The agency works with the Border Environment Cooperation Commission for planning and design of projects along the border and then moves grant funding through the North American Development Bank. NADB implements the grant funding and combines those with loans to communities in Mexico.

Larger Systems

While most municipal systems in Region 9 meet water quality standards, the region historically has experienced rapid growth and some cities have struggled to meet new requirements for both drinking water and wastewater. Water resources are also a major issue and water reuse and recycling continues to be a major focus for EPA staffers, Eberhardt said.

"We are also focused with helping them with energy efficiency and water efficiency. We feel that's a timely issue right now," he said. "We have identified a number of projects through energy audits and we are now working with those utilities to plan and implement them.

"An example would be the Kailua Wastewater Treatment Plant in Hawaii. An energy audit there determined that co-generation would be a good addition to their facility to go with their aerobic digester," Eberhardt said. "We have been working with them and they are about to go out with a request for proposals."

Sanitary sewer overflows are another focus area. A number of communities in the region have experienced large spills and have entered into consent decrees with EPA to improve their infrastructure, he said.

"Climate change is also an issue for us. We are already arid and we are looking at decreases in water supply in many cases, so we see a very large need for both drinking water and wastewater infrastructure for the foreseeable future," Eberhardt said.

On the drinking water site, emerging contaminants of concern include hexavalent chromium. The state has been active in efforts to establish limits for chromium-6 in drinking water and in monitoring concentration levels in local water supplies.

Nationally, EPA could move to establish federal limits for chromium-6 in drinking water as early as this year.

"If we decide to move in that direction, I think it will be an emerging compliance issue for the Southwest and for other states throughout the nation," Li said.

Bay Delta

California's Bay Delta has long been a point of controversy, with a tug of water fought among environmentalists, agricultural interests and the cities and towns that depend on water drawn from the delta.
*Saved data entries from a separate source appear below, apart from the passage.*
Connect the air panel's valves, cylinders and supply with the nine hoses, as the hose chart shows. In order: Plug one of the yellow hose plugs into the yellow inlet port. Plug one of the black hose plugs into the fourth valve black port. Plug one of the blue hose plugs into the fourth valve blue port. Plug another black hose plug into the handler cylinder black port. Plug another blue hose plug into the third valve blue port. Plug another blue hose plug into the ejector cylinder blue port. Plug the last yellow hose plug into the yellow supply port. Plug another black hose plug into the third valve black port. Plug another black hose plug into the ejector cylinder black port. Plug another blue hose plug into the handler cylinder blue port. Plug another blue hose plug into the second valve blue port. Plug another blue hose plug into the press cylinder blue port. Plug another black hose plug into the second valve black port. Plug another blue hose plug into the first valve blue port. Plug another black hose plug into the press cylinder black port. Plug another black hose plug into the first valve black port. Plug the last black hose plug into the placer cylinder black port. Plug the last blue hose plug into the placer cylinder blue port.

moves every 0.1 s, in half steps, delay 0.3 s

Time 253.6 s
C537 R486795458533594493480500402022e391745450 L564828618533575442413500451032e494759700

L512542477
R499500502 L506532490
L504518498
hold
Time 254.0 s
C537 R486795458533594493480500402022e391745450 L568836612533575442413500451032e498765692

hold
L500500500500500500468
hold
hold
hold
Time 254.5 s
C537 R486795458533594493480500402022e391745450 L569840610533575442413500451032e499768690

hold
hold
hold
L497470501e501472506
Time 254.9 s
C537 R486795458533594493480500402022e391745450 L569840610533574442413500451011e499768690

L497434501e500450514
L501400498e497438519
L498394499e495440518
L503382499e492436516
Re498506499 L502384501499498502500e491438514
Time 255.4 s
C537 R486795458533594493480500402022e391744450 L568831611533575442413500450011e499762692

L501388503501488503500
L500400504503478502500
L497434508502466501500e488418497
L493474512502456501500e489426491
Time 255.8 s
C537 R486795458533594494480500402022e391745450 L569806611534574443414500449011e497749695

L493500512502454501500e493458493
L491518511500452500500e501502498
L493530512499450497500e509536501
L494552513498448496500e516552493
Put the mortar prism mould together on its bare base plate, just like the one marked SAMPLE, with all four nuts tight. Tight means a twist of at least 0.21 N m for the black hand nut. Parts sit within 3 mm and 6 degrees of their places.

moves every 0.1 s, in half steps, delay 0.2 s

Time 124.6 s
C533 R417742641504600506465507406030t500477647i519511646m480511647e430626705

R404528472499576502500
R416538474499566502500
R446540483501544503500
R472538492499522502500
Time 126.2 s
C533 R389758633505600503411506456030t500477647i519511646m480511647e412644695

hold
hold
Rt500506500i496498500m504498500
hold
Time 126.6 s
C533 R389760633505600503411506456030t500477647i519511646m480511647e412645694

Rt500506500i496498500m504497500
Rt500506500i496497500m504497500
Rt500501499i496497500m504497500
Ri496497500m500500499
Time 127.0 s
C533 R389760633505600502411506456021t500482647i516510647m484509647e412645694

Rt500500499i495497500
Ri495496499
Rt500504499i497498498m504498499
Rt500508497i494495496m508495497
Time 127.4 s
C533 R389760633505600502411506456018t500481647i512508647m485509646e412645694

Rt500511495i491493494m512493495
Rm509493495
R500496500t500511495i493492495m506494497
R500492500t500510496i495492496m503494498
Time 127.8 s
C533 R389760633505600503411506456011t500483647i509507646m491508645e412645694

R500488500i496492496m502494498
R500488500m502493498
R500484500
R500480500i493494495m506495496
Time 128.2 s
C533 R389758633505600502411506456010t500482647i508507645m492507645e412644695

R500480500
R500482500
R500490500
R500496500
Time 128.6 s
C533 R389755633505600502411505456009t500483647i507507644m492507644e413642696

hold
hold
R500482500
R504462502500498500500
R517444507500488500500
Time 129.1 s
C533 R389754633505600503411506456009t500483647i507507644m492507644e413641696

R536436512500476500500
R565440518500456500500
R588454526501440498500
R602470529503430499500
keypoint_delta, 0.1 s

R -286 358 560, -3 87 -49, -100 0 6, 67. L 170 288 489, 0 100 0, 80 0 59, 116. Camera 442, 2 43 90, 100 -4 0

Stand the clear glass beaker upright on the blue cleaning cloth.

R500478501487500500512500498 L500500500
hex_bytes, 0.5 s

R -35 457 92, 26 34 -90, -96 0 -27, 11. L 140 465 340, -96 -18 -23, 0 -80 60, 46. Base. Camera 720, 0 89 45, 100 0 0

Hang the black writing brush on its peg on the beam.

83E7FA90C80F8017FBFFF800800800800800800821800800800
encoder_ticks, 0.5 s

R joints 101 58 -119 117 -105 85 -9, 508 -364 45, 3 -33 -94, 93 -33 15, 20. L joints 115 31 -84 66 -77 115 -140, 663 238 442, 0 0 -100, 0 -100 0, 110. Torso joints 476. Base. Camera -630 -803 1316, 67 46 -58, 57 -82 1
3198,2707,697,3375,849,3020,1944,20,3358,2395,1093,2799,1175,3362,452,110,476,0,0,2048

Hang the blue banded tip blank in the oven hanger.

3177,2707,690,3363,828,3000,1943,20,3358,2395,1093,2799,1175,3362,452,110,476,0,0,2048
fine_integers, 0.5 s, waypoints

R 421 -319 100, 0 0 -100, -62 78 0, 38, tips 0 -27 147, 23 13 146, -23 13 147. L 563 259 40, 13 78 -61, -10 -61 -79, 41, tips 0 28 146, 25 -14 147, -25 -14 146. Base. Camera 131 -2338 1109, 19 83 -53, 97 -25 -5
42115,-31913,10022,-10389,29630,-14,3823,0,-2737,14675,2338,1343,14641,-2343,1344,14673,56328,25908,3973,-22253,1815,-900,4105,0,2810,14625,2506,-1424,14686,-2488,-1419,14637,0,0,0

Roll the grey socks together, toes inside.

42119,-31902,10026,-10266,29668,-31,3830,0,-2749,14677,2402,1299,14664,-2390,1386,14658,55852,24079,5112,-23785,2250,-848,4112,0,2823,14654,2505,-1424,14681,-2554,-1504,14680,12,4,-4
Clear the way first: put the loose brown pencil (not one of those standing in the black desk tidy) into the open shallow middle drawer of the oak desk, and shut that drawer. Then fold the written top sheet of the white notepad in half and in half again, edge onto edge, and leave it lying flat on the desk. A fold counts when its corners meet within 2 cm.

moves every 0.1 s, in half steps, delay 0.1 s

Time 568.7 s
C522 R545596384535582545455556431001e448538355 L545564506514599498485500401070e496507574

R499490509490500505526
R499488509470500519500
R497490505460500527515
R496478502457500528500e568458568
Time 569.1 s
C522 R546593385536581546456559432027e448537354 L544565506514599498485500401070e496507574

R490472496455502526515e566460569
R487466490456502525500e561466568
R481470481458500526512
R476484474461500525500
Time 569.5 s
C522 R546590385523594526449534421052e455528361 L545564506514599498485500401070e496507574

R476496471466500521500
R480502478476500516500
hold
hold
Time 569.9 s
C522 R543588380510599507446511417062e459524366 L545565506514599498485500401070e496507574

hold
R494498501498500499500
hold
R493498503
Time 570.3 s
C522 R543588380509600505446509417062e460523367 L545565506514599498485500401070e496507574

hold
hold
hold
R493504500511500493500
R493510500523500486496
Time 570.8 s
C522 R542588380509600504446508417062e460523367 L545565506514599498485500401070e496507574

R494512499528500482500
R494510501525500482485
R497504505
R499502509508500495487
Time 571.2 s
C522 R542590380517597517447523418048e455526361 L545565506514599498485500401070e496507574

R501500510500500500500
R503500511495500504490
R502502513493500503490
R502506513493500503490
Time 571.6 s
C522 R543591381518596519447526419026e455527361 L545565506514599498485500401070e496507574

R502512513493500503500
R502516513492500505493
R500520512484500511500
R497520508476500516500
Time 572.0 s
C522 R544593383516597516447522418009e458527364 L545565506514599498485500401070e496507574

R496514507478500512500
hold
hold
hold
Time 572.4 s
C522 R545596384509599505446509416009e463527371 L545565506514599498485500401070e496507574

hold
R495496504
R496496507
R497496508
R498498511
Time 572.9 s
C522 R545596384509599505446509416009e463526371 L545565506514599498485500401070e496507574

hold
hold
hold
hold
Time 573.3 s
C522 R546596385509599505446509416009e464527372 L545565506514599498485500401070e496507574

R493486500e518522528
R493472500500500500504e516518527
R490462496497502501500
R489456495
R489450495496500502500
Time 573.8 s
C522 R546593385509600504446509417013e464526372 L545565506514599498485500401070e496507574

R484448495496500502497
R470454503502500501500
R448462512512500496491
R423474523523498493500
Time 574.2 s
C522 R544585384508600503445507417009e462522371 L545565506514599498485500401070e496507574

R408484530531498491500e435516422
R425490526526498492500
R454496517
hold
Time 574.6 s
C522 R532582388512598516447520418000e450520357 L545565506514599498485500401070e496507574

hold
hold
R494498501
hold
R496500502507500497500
Freshwater from the Sacramento and San Joaquin rivers flow into the delta and mingles with saltwater from the Pacific Ocean, creating the West Coast's largest estuary.

While EPA is not the primary agency dealing with issues in the delta region, agency staff spend a great deal of time working to preserve the economic and environmental value of the delta, said Karen Schwinn, Associate Director of EPA's Water Division for Region 9.

Some 25 million Californians receive at least some of their water from the delta, and the region also supports a $30 billion agriculture industry. Huge pumps have drawn 6 million acre feet of water from the delta each year on average over the last decade.

"We have really focused on the water quality aspects the implications of removing that much water from the estuary and what that does to the species that depend on it," Schwinn said.

One recent consideration is installing diversions on the Sacramento river and route the water around the delta to canals that serve the Central Valley and southern California.

EPA is part of a team of federal and state agencies cooperating on the environmental documentation to evaluate the project.

The team will try to determine "What will taking that water there, in the amounts proposed, do to water quality and the species that depend on high water quality," Schwinn said.

While nutrients from wastewater discharges are a concern, they are not the highest priority. Contaminants of concern include selenium, which is naturally occurring in the San Joaquin valley, and ammonia, primarily from wastewater treatment plants.